很容易就追到了……”技术人员的声音越来越小,最后几乎听不见。“追到了在哪里?

”技术人员艰难地回过头,脸上是一种见鬼了的表情。“长官……信号源在Z国,

江城……一个叫薄家老宅的地方。”杰克逊上校沉默了。薄家老宅?他知道那个地方。

整个情报界都知道那个地方——那是Z国薄家的住所,薄寒时的私人领地。薄寒时,

那个传说中的男人。“难道是薄寒时在出手?”一名下属猜测。

杰克逊上校摇头:“薄寒时是金融大鳄,不是黑客。他的团队再厉害,

也不可能用出这种手段。”“那会是谁?”没有人能回答。

杰克逊上校盯着屏幕上的信号源坐标,沉默良久,忽然开口:“把这段监控封存,

列为最高机密。我要立刻去见局长。”江城,薄家老宅年年吃完了最后一块苹果,拍拍小手。

平板上,进度条已经走到100%。加固完成!是否需要进一步优化?年年点了否。

她伸了个小小的懒腰,关掉那个黑色盾牌软件,重新打开小猪佩奇。动画片里,

佩奇和乔治还在泥坑里跳来跳去。年年抱着平板,咯咯笑起来。厨房里,周叔正在准备晚餐。

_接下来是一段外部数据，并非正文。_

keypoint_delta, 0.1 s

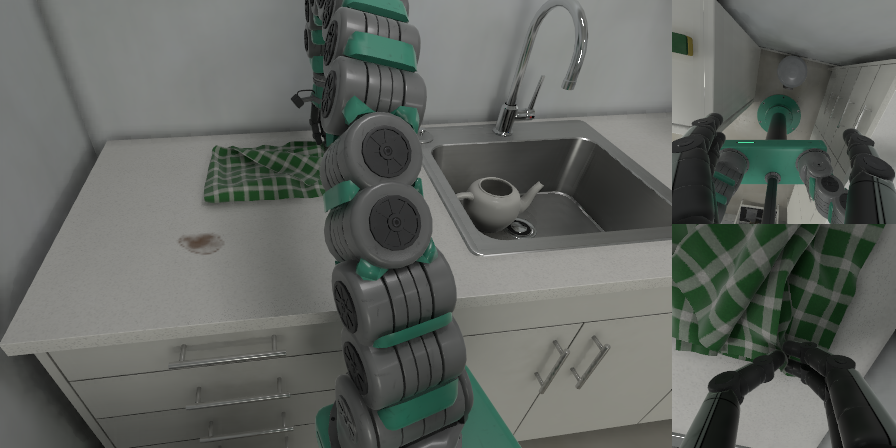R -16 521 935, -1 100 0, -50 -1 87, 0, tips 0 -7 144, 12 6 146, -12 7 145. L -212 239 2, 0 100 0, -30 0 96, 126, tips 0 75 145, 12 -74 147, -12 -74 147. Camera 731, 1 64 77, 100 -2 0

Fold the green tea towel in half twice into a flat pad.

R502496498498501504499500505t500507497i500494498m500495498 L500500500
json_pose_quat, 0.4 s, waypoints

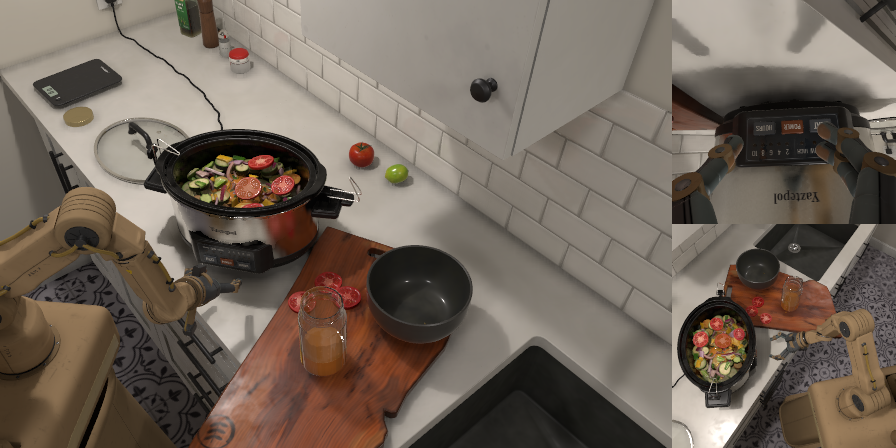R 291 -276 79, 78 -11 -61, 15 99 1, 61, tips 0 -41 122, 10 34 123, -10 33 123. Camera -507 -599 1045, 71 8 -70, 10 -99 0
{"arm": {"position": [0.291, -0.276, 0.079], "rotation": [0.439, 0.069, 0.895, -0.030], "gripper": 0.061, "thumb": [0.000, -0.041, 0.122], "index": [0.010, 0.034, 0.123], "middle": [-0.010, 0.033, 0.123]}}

今天他打算做年年最爱吃的糖醋排骨和玉米浓汤,还准备烤几个小饼干当零食。他一边忙活,

一边哼着小曲,心情好得不得了。完全不知道就在刚才,他正在照顾的这个三岁半的小家伙,

刚刚让半个地球的网络安全专家集体失眠。客厅里,年年看了一会儿动画片,忽然想起什么。

她拿起平板,打开一个浏览器,输入了一串奇怪的网址。网页打开,

是一个看起来普普通通的论坛,全是看不懂的外文。但如果有人能破解它的表层伪装,

就会发现——这是全球最顶尖黑客的隐秘聚集地,能进来的人不超过一百个。

年年在论坛上发了一个帖子:刚才路过F国,顺手帮他们修了修墙。那个墙太脆了,

一碰就碎,我给换了个新的。如果有认识F国的人,记得告诉他们一声,不用谢我啦。

帖子下面,附了一个小小的笑脸。发完帖子,年年退出论坛,关掉平板,打了个哈欠。

有点困。她抱着布娃娃,在沙发上蜷成小小的一团,闭上眼睛。阳光从落地窗洒进来,

照在她身上,暖洋洋的。几分钟后,均匀的呼吸声响起。她睡着了。睡得很香。论坛里,

炸锅了。最先看到帖子的是一个叫“幽灵”的黑客。他是M国人,三十五岁,

在黑客圈子里摸爬滚打了十五年,自认为见过大风大浪。但看到这个帖子的时候,

他的手抖了一下。他点开附件,那是一串代码片段。幽灵看了三秒钟,关上帖子,深呼吸,

然后重新打开。再看三秒钟,又关上。如此反复五次后,

他颤抖着手在下面回复:这是你写的?很快有人跟着回复:幽灵,你发什么疯?

这谁写的?幽灵:你们自己看。于是越来越多的人点开那个附件,

然后陷入同样的震惊。一个小时后,这个只有一百人的隐秘论坛里,

已经有九十九个人回复了。唯一没回复的那个,是楼主本人。